Actualmente a investigação de campo está muito distante das “missões folclóricas” onde o principal objectivo era o de recolher a maior quantidade de peças possíveis, para depois as analisar, descrever e explicar, sentado confortavelmente no escritório do investigador. As relações assimétricas criadas neste contexto colonial neste tipo de trabalho de campo, não podia de modo algum captar os aspectos humanos interpessoais e o reconhecimento de valores específicos das sociedades estudadas. A fim de obter uma maior compreensão intercultural, a etnografia musical actual reconceptualiza o trabalho de campo, procurando novos modelos etnográficos numa pluralidade de inspirações: feministas (McClary, Koskoff), a fenemenologia (Titon, Friedson), a hermenêutica (Rice), etc. Nesta linha de pensamento, as questões que se levantam ao etnomusicólogo actual são: “Que podemos nós descobrir através de investigação de campo, sem explorar os detentores da cultura estudada”? “Que é que o etnógrafo musical pode trazer ao conhecimento do ser humano”? “Que género de obrigações de reciprocidade estão incumbidas no etnomusicólogo perante os membros da cultura que estuda”? Gooley refere que passar do estudo da música como objecto ao estudo da música como cultura, conduz a praticar uma etnomusicologia reflexiva na qual o investigador não se pode situar de fora da cultura como observador de uma cultura objectivamente observável. É necessário que explique a sua posição epistemológica e o modo como se relaciona com a cultura estudada. O etnomusicólogo actual tende a integrar o seu discurso dentro de um contexto mais vasto de outros discursos, quer sejam antropológicos, sociológicos, filosóficos, históricos, etc. 
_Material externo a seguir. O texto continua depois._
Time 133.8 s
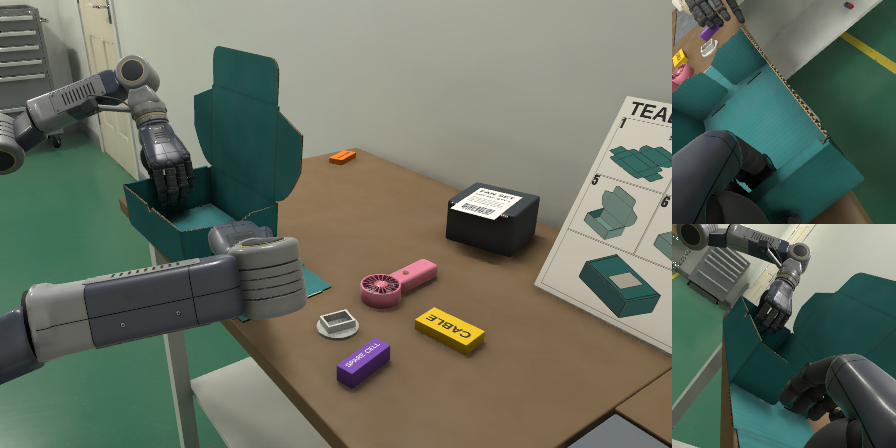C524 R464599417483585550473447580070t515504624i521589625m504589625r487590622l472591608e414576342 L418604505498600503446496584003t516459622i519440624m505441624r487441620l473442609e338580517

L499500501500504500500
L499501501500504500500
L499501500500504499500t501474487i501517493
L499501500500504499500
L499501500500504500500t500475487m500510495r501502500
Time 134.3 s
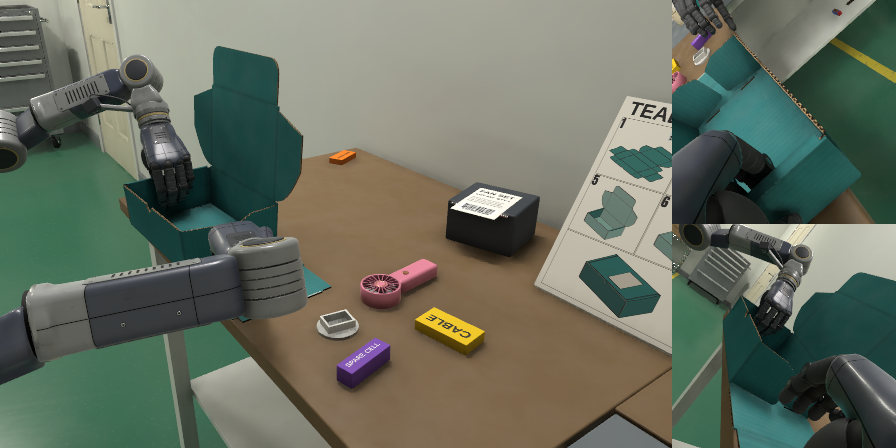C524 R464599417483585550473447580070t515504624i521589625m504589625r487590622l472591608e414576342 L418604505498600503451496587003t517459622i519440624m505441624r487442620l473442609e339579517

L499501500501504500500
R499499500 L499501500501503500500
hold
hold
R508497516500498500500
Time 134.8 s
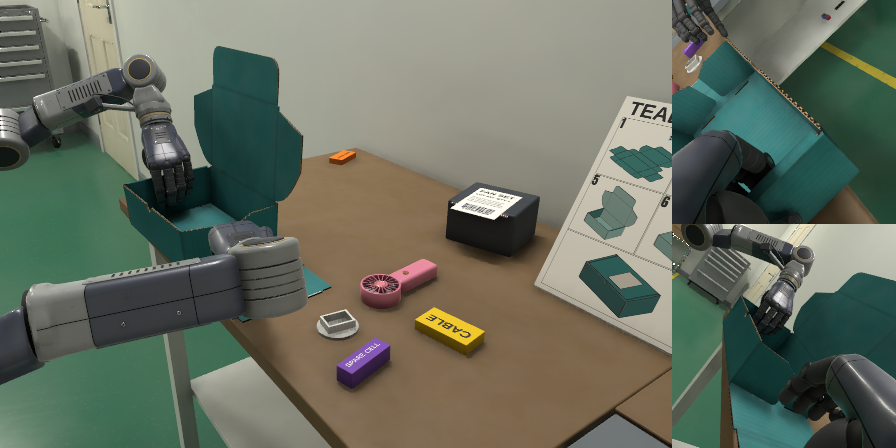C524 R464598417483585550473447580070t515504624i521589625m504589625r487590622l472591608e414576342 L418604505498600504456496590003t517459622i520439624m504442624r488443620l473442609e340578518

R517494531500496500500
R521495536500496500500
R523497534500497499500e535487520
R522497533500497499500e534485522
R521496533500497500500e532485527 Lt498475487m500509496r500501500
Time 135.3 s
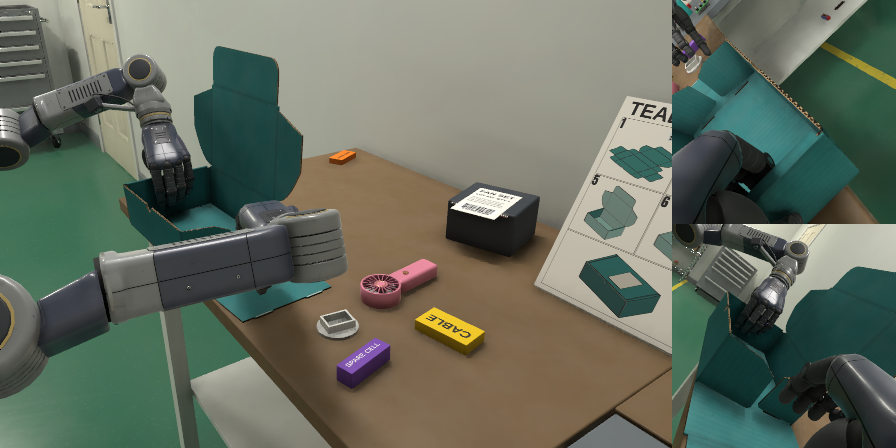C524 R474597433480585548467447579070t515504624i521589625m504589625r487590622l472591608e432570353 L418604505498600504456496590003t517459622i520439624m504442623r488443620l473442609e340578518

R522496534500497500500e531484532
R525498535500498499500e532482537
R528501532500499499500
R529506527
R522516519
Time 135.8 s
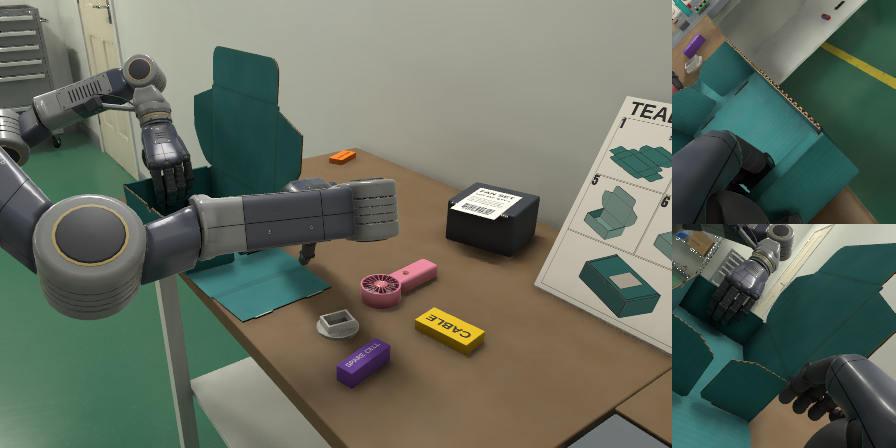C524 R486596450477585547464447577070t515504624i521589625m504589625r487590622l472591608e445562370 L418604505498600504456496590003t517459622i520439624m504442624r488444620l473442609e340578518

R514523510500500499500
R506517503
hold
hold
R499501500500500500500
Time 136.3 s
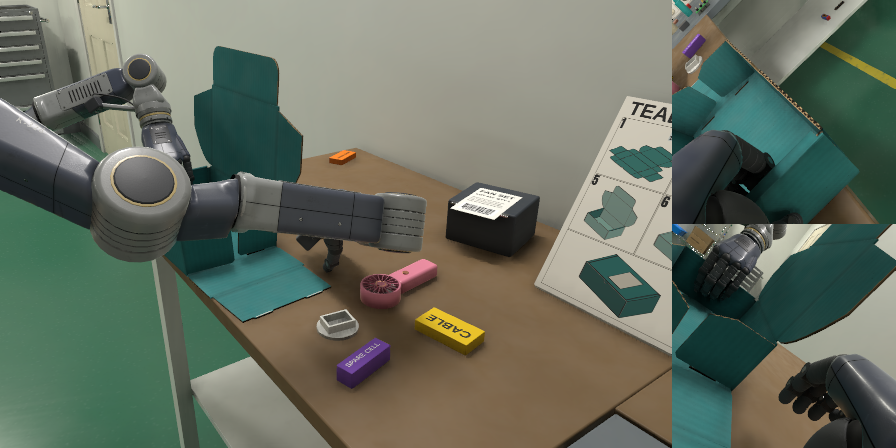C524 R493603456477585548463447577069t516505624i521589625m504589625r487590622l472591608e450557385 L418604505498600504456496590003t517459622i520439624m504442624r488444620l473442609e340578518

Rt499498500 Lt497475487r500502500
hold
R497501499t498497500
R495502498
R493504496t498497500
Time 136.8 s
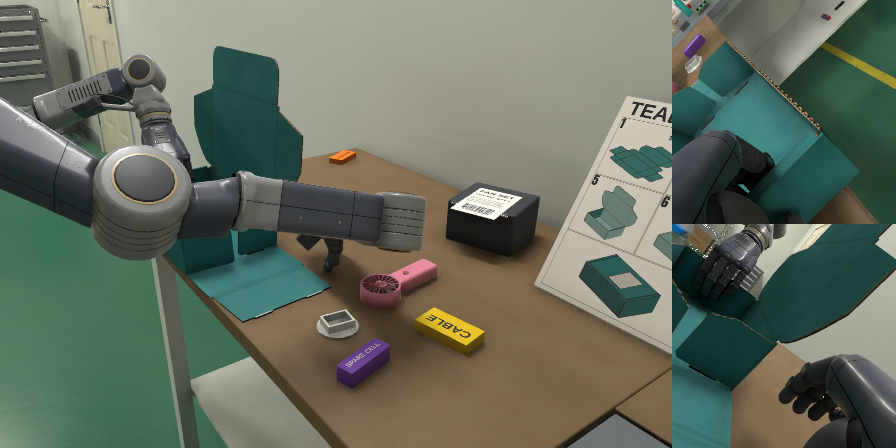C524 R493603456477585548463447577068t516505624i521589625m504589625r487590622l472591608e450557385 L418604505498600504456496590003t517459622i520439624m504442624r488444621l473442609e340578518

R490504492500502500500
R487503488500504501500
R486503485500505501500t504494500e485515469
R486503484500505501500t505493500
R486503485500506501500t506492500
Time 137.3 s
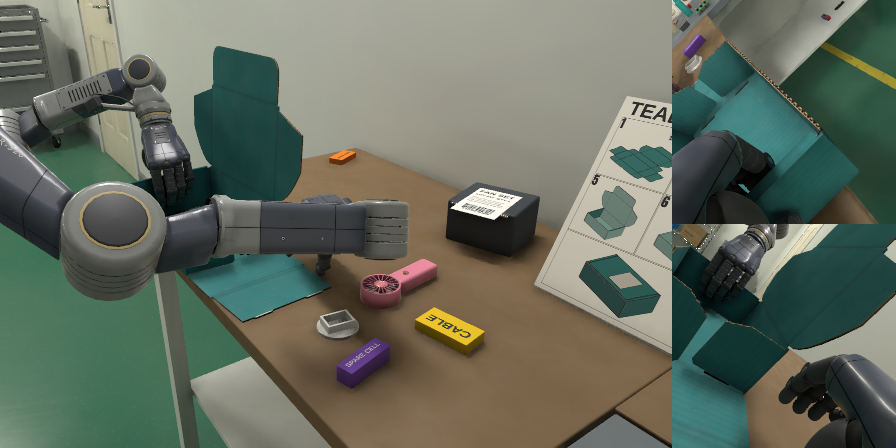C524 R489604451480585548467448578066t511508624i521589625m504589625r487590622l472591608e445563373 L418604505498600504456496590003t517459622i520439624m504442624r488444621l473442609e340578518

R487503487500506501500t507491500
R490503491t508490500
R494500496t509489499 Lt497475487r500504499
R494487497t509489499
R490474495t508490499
#07_ Pósmodernizar a Etnomusicologia
A etnomusicologia abandonou – porque desnecessária e simplista – as oposições entre “popular” e “erúdito”, entre “oral” e “escrito” e dentro dessa pressuposição, propõe um grupo de métodos e atitudes diferentes, como necessário para o estudo dessas categorias musicais. É provável que a actual musicologia esteja a passar de uma espécie de transição Hegeliana para um regime transdisciplinar que pode levar à própria dissolução de uma disciplina com fronteiras bem estabelecidas. “Pósmodernizar” a etnomusicologia, pode ser o seu fim.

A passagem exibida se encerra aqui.